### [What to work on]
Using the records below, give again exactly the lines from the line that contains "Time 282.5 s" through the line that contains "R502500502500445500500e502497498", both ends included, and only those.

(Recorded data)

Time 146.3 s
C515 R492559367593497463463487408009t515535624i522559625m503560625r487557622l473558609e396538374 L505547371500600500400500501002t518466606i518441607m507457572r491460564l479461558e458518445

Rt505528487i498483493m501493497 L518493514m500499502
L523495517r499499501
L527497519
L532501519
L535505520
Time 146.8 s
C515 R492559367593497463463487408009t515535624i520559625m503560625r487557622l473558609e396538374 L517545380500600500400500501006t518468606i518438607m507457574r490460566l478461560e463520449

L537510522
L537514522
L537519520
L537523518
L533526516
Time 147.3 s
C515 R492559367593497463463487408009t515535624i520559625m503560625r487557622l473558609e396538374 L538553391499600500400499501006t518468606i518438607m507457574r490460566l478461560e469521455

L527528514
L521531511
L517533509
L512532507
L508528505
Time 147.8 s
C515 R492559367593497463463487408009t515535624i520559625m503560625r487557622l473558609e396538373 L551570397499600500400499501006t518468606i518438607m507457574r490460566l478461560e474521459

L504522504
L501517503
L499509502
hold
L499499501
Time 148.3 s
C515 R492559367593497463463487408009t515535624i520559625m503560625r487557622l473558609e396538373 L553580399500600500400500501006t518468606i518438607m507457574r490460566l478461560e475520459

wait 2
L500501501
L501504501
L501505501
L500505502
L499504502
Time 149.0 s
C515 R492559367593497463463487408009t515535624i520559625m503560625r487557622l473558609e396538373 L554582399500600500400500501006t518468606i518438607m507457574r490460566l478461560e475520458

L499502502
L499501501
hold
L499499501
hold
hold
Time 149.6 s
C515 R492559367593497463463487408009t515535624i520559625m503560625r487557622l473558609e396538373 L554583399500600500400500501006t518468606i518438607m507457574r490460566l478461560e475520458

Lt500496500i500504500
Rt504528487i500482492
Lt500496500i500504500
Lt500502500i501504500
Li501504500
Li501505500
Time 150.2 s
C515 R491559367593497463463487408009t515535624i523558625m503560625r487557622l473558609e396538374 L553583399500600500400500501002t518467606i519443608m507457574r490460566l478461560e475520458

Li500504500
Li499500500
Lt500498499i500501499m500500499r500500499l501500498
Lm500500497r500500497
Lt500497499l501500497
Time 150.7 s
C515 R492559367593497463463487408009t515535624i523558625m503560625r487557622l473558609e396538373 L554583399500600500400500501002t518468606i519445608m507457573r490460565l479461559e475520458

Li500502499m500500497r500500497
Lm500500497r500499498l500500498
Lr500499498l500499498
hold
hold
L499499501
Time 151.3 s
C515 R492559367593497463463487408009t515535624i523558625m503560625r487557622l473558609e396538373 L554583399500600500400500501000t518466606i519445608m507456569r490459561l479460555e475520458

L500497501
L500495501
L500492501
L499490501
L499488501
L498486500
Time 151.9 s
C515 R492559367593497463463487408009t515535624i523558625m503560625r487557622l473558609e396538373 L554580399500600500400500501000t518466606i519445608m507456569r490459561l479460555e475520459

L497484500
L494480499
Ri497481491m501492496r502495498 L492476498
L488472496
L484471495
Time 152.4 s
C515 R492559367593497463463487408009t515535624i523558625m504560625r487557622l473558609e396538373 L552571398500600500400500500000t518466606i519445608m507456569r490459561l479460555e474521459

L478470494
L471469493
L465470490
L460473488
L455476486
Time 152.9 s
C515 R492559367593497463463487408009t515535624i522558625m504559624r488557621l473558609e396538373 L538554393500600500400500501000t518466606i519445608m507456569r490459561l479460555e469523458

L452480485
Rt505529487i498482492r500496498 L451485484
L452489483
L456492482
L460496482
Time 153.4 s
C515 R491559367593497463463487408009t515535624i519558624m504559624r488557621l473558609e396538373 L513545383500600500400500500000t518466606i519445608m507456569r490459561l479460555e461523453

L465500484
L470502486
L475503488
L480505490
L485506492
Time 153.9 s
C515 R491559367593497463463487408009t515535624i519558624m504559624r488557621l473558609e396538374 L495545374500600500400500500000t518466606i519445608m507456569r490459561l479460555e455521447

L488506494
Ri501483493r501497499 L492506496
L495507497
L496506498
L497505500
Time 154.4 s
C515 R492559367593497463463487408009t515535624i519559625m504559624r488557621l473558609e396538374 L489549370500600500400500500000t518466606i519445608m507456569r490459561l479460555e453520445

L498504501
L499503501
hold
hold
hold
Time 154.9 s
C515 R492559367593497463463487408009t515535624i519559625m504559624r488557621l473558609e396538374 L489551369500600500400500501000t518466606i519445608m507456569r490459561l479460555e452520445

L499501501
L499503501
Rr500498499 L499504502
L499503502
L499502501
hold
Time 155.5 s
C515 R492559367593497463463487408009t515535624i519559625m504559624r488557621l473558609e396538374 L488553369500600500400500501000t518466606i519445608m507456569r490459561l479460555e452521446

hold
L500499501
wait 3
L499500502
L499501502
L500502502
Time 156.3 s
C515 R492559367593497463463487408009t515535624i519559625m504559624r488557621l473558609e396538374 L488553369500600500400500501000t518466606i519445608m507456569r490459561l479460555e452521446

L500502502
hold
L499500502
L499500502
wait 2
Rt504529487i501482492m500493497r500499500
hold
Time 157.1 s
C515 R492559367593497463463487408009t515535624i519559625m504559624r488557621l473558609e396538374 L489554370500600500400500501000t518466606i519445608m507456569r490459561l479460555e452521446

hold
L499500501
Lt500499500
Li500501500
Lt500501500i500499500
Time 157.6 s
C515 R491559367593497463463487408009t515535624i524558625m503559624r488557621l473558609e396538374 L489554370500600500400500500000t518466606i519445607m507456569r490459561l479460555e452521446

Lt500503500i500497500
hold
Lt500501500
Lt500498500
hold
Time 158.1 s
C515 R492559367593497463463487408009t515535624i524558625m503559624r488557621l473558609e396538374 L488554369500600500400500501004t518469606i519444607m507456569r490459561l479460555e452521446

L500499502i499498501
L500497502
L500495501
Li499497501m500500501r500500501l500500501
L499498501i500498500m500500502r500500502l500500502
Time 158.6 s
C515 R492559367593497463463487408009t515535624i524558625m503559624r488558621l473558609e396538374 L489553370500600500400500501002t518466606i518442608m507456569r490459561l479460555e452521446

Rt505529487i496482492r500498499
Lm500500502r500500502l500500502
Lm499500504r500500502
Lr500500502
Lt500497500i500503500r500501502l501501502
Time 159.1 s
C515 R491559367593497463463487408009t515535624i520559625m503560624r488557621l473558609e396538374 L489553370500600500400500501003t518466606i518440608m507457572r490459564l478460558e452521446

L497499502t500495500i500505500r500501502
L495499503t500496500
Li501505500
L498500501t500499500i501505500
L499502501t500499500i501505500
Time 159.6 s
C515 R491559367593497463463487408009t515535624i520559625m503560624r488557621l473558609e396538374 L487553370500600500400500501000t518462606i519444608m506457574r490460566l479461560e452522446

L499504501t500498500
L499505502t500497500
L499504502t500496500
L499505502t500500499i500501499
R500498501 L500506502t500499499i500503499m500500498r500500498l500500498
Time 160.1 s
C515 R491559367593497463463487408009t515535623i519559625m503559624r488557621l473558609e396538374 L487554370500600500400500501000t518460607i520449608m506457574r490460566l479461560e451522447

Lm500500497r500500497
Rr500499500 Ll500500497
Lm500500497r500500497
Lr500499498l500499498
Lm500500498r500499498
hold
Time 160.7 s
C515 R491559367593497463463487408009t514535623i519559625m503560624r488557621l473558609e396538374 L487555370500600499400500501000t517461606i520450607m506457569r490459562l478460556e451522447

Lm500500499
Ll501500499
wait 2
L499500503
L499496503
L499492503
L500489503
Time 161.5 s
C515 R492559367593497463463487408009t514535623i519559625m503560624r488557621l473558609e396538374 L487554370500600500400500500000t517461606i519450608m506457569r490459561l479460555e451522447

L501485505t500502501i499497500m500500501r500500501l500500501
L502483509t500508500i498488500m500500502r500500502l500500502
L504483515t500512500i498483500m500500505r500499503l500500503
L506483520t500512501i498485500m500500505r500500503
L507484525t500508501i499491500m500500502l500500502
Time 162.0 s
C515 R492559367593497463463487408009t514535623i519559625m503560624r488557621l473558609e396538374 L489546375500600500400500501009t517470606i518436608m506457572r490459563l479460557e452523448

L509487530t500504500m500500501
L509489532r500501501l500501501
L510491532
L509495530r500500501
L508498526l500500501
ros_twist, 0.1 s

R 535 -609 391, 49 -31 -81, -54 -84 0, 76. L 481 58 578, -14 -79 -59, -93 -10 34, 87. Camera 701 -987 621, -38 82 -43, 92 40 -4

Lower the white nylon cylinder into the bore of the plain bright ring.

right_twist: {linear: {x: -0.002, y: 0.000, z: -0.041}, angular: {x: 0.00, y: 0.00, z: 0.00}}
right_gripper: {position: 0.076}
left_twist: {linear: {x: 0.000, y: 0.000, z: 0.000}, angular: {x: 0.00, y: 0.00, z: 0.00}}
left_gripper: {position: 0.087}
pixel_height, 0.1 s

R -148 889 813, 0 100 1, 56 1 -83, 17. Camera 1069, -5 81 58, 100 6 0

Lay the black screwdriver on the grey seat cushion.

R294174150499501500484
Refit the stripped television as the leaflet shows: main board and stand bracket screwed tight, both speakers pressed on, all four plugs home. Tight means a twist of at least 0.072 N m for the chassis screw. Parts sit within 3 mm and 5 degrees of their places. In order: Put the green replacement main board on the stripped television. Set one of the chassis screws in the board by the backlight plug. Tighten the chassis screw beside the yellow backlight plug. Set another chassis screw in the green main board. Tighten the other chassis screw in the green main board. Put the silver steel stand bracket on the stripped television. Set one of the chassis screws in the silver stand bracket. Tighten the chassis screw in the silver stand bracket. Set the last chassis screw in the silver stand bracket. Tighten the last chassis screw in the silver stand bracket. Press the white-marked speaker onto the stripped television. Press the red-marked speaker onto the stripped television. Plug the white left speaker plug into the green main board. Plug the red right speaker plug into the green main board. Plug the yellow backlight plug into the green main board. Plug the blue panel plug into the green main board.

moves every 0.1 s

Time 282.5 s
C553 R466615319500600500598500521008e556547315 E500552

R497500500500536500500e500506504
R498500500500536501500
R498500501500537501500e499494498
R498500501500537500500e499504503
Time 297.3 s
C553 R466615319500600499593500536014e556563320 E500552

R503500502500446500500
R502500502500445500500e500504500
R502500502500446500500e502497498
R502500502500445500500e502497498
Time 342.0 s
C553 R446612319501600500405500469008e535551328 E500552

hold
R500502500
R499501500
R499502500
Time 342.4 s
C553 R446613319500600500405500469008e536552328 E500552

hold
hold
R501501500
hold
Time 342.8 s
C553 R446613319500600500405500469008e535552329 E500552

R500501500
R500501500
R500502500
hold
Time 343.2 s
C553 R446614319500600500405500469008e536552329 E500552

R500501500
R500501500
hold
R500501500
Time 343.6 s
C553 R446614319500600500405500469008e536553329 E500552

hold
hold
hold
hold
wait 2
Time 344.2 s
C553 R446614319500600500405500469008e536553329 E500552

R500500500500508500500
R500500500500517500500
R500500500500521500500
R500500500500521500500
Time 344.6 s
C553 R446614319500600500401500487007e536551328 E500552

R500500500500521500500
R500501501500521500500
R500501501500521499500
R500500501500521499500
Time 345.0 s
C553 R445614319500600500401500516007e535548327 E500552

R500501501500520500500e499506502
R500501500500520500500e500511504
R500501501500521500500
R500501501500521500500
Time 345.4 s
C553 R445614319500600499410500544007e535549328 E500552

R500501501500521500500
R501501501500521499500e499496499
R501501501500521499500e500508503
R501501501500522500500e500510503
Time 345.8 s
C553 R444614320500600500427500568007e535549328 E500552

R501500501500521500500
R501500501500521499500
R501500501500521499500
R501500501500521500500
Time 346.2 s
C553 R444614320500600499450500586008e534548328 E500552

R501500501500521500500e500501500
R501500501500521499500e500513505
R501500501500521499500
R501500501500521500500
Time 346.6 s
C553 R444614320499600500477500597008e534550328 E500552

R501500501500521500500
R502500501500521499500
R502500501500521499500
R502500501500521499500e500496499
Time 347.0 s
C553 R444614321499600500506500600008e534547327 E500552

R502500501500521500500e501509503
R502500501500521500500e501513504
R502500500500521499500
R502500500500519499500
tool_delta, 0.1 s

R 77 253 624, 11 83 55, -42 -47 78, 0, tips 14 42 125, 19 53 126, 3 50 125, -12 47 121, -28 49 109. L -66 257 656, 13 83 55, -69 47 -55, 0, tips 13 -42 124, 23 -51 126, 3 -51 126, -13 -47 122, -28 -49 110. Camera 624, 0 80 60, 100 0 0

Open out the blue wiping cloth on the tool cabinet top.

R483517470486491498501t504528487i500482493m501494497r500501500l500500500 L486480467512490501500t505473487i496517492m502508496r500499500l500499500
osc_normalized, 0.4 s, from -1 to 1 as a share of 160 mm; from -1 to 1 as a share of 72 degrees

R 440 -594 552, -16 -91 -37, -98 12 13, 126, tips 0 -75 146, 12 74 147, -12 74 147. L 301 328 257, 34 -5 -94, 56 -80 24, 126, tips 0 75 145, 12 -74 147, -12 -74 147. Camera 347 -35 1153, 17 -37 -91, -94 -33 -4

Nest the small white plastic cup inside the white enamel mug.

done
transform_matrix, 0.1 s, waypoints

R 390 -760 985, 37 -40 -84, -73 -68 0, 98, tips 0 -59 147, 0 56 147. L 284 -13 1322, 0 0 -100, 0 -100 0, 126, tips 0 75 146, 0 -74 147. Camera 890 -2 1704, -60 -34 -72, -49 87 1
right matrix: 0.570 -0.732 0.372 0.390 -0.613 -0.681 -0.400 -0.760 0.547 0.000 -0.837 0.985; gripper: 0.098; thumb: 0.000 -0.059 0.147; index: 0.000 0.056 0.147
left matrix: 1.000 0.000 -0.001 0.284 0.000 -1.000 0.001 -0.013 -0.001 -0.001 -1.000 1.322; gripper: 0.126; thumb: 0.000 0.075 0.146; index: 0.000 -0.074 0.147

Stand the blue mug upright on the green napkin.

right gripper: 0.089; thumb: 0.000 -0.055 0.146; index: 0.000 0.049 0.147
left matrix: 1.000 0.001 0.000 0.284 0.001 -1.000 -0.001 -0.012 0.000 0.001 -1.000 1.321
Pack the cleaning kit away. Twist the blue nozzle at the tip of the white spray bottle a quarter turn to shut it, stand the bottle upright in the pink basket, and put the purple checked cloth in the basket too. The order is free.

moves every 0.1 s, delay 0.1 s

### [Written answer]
Time 282.5 s
C553 R466615319500600500598500521008e556547315 E500552

R497500500500536500500e500506504
R498500500500536501500
R498500501500537501500e499494498
R498500501500537500500e499504503
Time 297.3 s
C553 R466615319500600499593500536014e556563320 E500552

R503500502500446500500
R502500502500445500500e500504500
R502500502500446500500e502497498
R502500502500445500500e502497498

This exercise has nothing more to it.